La Place des Arts a approché Connor Lafortune pour lui offrir sa première exposition en solo. Il avait déjà collaboré avec la Galerie du Nouvel-Ontario, mais c’était dans le cadre d’expositions collectives. Il était, par contre, connu dans des cercles de la ville pour sa poésie orale, assure M. Pelletier.

Un lien à travers les générations 

Suzanne Rondeau avait déjà entendu parler de l’artiste, mais elle ne le connaissait pas vraiment. C’est l’intitulé de l’exposition qui l’a attiré. 

«Je me suis dis, là, il faut vraiment que j’aille voir et m’immerger dans ce qu’il a vécu. Les gens des Premières Nations ont une belle sagesse. Une belle façon d’entrevoir la vie. Nous devrions adopter davantage leur philosophie de la vie et leur rapport à la nature», indique-t-elle. 

Solange et Laurent Vaillancourt

Photo : Mehdi Mehenni

La poésie de Connor Lafortune a marqué Suzanne Rondeau. Le lien qu’il tisse à travers les générations de sa Nation, par le pouvoir des mots. «Cela nous renvoie tout le mal que nous avons fait aux Premières Nations, pour empêcher l’expression de leur culture…», regrette-t-elle. 

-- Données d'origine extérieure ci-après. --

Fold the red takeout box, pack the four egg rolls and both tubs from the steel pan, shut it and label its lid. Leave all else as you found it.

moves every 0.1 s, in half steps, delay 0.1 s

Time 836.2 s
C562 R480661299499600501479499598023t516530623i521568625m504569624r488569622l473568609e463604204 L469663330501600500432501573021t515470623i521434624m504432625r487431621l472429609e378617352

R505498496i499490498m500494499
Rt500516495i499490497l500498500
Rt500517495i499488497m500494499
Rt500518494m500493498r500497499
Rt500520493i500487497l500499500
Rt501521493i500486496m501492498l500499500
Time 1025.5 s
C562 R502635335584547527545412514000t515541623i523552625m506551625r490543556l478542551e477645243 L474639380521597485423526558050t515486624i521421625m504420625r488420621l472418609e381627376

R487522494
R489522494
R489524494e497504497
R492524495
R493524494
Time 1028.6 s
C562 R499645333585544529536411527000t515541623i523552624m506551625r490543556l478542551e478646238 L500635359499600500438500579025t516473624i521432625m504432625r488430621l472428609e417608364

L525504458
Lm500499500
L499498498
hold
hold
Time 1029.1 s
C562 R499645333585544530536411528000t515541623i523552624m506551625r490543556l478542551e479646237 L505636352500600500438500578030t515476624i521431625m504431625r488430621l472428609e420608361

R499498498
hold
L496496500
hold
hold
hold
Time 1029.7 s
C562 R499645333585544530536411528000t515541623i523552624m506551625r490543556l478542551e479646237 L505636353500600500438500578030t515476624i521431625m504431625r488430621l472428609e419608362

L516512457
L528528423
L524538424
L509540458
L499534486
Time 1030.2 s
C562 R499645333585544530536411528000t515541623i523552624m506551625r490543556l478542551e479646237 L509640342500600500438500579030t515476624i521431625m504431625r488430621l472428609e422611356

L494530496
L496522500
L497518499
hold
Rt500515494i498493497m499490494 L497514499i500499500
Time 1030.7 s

Solange Vaillancourt vient de Hearst. Elle est artiste et a été professeure d’arts visuels au secondaire, dans les années 1970. Elle était à Sudbury pour seulement quelques jours. La dernière fois qu’elle était venue, c’était il y a 25 ans. Elle accompagne son frère, l’artiste visuel multidisciplinaire Laurent Vaillancourt. 

«Nous avons entendu parler de l’exposition à Radio-Canada, pendant que nous étions sur la route. C’est la première fois aussi que nous visitons la Place des Arts. J’aime beaucoup la culture autochtone. La poésie de Connor Lafortune, que je ne connaissais pas, me fait rappeler le roman de Michel Jean, Kukum (lauréat du Prix littéraire France-Québec 2020)», a-t-elle souligné. 

Diane Labelle et son amie Corinne Pastoret

Photo : Mehdi Mehenni

L’artiste, son public et les organisateurs étaient partis lorsque Diane Labelle et son amie Corinne Pastoret s’attardaient encore devant la toile géante. Seuls les employés du Bistro étaient encore présents. 

«Peu importe que ce soit une photo, une carte postale, le nom d’une rue, le nom d’une école, il faut laisser sa trace dans la vie. Et Connor Lafortune le fait bien. Les traces de ses pas sur la toile me parlent. Ce n’est pas seulement physique. Ça contient des valeurs», lance Diane Labelle. 

Corinne Pastoret a elle aussi son interprétation des pas imprimés sur la toile : «Je vois les pas comme les différents chemins que nous aurions pu suivre dans notre vie ou comme les différentes vies que nous aurions pu avoir. Toutes avec des couleurs différentes, comme on aurait pu être heureux ou malheureux dans sa vie…».